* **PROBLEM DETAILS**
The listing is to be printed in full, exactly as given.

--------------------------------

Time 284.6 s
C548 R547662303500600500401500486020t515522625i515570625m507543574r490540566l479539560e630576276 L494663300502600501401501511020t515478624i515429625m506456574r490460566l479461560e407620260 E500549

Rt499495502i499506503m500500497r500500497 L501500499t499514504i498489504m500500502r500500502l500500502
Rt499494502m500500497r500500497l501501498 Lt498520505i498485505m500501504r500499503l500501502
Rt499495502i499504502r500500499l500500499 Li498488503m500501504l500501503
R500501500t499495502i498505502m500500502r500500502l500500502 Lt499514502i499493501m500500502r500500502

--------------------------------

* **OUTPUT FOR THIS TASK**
Time 284.6 s
C548 R547662303500600500401500486020t515522625i515570625m507543574r490540566l479539560e630576276 L494663300502600501401501511020t515478624i515429625m506456574r490460566l479461560e407620260 E500549

Rt499495502i499506503m500500497r500500497 L501500499t499514504i498489504m500500502r500500502l500500502
Rt499494502m500500497r500500497l501501498 Lt498520505i498485505m500501504r500499503l500501502
Rt499495502i499504502r500500499l500500499 Li498488503m500501504l500501503
R500501500t499495502i498505502m500500502r500500502l500500502 Lt499514502i499493501m500500502r500500502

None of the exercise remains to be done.